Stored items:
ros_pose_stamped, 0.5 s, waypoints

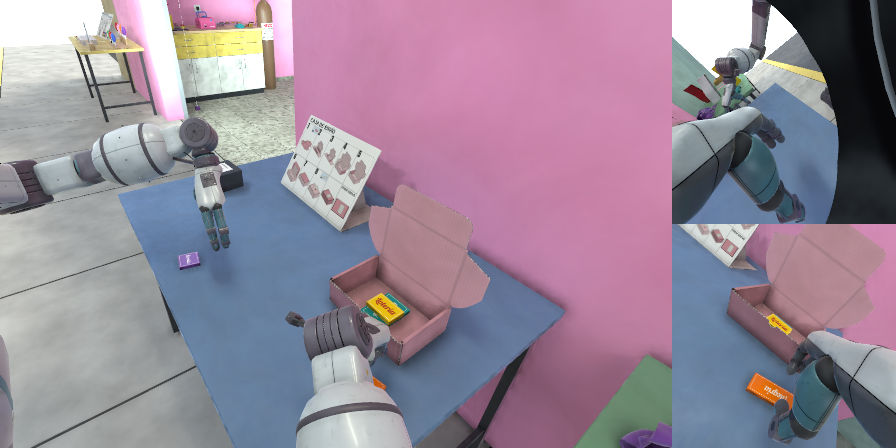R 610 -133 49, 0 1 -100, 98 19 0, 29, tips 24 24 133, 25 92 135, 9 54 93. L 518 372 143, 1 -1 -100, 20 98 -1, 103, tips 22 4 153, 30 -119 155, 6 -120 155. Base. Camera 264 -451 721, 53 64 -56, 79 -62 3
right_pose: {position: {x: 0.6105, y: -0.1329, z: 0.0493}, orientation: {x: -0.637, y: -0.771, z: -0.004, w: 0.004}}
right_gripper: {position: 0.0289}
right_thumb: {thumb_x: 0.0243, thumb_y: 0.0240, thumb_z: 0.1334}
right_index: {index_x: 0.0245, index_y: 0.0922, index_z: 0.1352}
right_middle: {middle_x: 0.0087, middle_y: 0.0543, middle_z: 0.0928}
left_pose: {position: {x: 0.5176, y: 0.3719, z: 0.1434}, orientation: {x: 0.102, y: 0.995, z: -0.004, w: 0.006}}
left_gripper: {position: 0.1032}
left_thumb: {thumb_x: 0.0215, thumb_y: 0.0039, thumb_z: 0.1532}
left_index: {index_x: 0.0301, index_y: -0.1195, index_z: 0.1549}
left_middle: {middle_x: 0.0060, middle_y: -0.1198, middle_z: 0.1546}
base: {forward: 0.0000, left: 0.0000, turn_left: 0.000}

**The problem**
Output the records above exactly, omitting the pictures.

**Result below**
ros_pose_stamped, 0.5 s, waypoints

R 610 -133 49, 0 1 -100, 98 19 0, 29, tips 24 24 133, 25 92 135, 9 54 93. L 518 372 143, 1 -1 -100, 20 98 -1, 103, tips 22 4 153, 30 -119 155, 6 -120 155. Base. Camera 264 -451 721, 53 64 -56, 79 -62 3
right_pose: {position: {x: 0.6105, y: -0.1329, z: 0.0493}, orientation: {x: -0.637, y: -0.771, z: -0.004, w: 0.004}}
right_gripper: {position: 0.0289}
right_thumb: {thumb_x: 0.0243, thumb_y: 0.0240, thumb_z: 0.1334}
right_index: {index_x: 0.0245, index_y: 0.0922, index_z: 0.1352}
right_middle: {middle_x: 0.0087, middle_y: 0.0543, middle_z: 0.0928}
left_pose: {position: {x: 0.5176, y: 0.3719, z: 0.1434}, orientation: {x: 0.102, y: 0.995, z: -0.004, w: 0.006}}
left_gripper: {position: 0.1032}
left_thumb: {thumb_x: 0.0215, thumb_y: 0.0039, thumb_z: 0.1532}
left_index: {index_x: 0.0301, index_y: -0.1195, index_z: 0.1549}
left_middle: {middle_x: 0.0060, middle_y: -0.1198, middle_z: 0.1546}
base: {forward: 0.0000, left: 0.0000, turn_left: 0.000}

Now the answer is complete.